Validation matters

When I write HTML code I want to check if I made any mistakes. Same thing if I use an application or a CMS that outputs HTML code. So I use validation as a tool to check the HTML code for errors. If there are any I want to find them and fix them if I can.

Even though I think it is a very important part of developing websites, validation in itself is not the goal. Validation is a tool to help you produce well-formed markup that is universally parsable and hopefully understandable and maintainable by other developers.

When you strive to keep all validation errors out of your HTML, the validation tool becomes much quicker and easier to use – if it flags an error you immediately know that it is something you need to fix. You don’t have to manually check if it is on your own list of “allowed errors” or if it is a real error like a typo, a misnested tag, a forgotten end tag or a forgotten alt attribute.

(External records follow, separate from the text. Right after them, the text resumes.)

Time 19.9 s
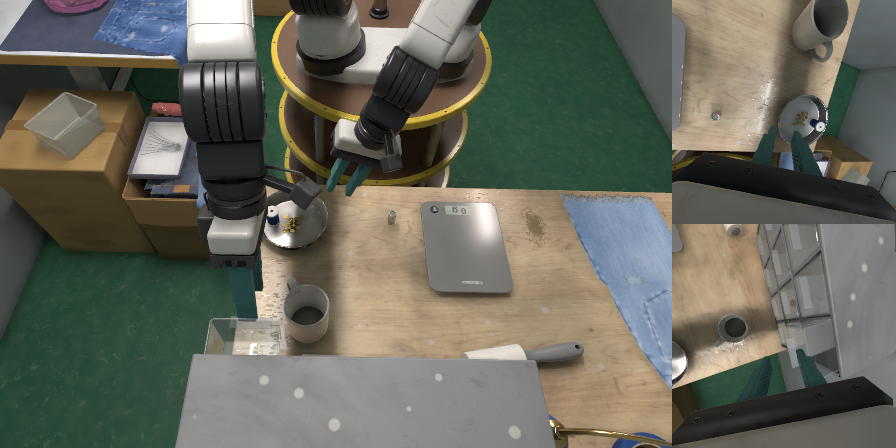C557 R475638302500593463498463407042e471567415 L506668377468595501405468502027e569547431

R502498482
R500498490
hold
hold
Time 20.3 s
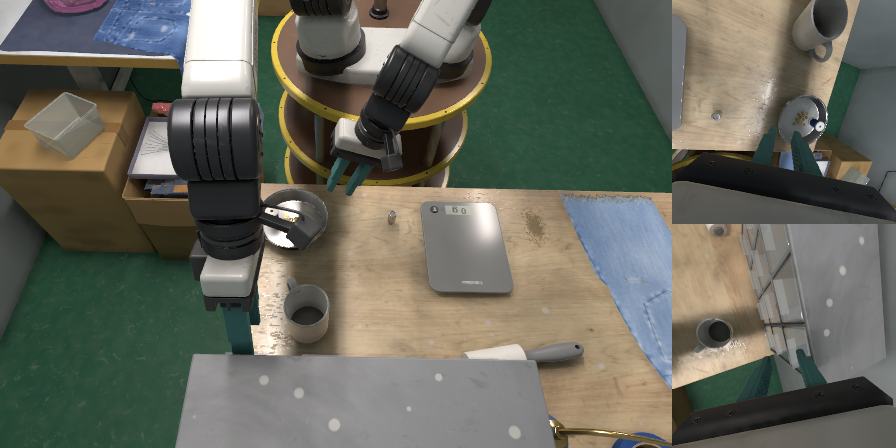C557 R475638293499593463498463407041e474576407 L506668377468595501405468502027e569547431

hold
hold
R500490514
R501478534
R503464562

Web browsers are forced by the zillions of web pages that are filled with junk HTML to be very forgiving when it comes to invalid HTML, so many kinds of validation errors do not affect the end result at all. But in almost all cases neither does correcting those errors, so there is no point in not doing so.

I can think of two valid (haha) use cases for invalid markup:

  • Improving accessibility, for example by using WAI-ARIA attributes in HTML 4.01 or XHTML 1.0
  • When you are right and the validator is wrong (i.e. has a bug)

Writing invalid HTML just because you can is not one.